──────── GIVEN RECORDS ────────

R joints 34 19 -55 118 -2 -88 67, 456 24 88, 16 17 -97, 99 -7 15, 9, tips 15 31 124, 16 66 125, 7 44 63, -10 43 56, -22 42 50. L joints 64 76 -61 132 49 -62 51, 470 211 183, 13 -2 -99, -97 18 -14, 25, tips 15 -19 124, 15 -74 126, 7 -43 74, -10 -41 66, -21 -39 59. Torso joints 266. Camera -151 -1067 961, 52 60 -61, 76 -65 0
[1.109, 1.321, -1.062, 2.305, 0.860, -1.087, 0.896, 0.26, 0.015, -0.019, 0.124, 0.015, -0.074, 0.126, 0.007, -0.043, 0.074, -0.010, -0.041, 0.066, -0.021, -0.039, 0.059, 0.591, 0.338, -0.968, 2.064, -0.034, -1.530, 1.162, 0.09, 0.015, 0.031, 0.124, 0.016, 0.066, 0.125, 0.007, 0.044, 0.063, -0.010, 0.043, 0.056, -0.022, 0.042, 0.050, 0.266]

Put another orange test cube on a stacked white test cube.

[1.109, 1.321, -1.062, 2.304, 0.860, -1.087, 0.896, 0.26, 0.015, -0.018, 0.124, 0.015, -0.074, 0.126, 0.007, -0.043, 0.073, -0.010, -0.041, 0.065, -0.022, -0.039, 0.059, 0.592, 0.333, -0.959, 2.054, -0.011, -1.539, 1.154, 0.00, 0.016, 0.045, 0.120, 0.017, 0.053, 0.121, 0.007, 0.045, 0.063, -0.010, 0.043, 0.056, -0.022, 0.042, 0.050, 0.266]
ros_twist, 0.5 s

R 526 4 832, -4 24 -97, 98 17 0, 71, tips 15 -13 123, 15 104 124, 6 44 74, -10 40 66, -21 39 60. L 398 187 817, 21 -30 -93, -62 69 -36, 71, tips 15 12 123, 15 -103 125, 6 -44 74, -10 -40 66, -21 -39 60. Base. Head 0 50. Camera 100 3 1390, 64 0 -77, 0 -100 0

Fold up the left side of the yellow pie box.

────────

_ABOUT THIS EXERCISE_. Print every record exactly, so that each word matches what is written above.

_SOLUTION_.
R joints 34 19 -55 118 -2 -88 67, 456 24 88, 16 17 -97, 99 -7 15, 9, tips 15 31 124, 16 66 125, 7 44 63, -10 43 56, -22 42 50. L joints 64 76 -61 132 49 -62 51, 470 211 183, 13 -2 -99, -97 18 -14, 25, tips 15 -19 124, 15 -74 126, 7 -43 74, -10 -41 66, -21 -39 59. Torso joints 266. Camera -151 -1067 961, 52 60 -61, 76 -65 0
[1.109, 1.321, -1.062, 2.305, 0.860, -1.087, 0.896, 0.26, 0.015, -0.019, 0.124, 0.015, -0.074, 0.126, 0.007, -0.043, 0.074, -0.010, -0.041, 0.066, -0.021, -0.039, 0.059, 0.591, 0.338, -0.968, 2.064, -0.034, -1.530, 1.162, 0.09, 0.015, 0.031, 0.124, 0.016, 0.066, 0.125, 0.007, 0.044, 0.063, -0.010, 0.043, 0.056, -0.022, 0.042, 0.050, 0.266]

Put another orange test cube on a stacked white test cube.

[1.109, 1.321, -1.062, 2.304, 0.860, -1.087, 0.896, 0.26, 0.015, -0.018, 0.124, 0.015, -0.074, 0.126, 0.007, -0.043, 0.073, -0.010, -0.041, 0.065, -0.022, -0.039, 0.059, 0.592, 0.333, -0.959, 2.054, -0.011, -1.539, 1.154, 0.00, 0.016, 0.045, 0.120, 0.017, 0.053, 0.121, 0.007, 0.045, 0.063, -0.010, 0.043, 0.056, -0.022, 0.042, 0.050, 0.266]
ros_twist, 0.5 s

R 526 4 832, -4 24 -97, 98 17 0, 71, tips 15 -13 123, 15 104 124, 6 44 74, -10 40 66, -21 39 60. L 398 187 817, 21 -30 -93, -62 69 -36, 71, tips 15 12 123, 15 -103 125, 6 -44 74, -10 -40 66, -21 -39 60. Base. Head 0 50. Camera 100 3 1390, 64 0 -77, 0 -100 0

Fold up the left side of the yellow pie box.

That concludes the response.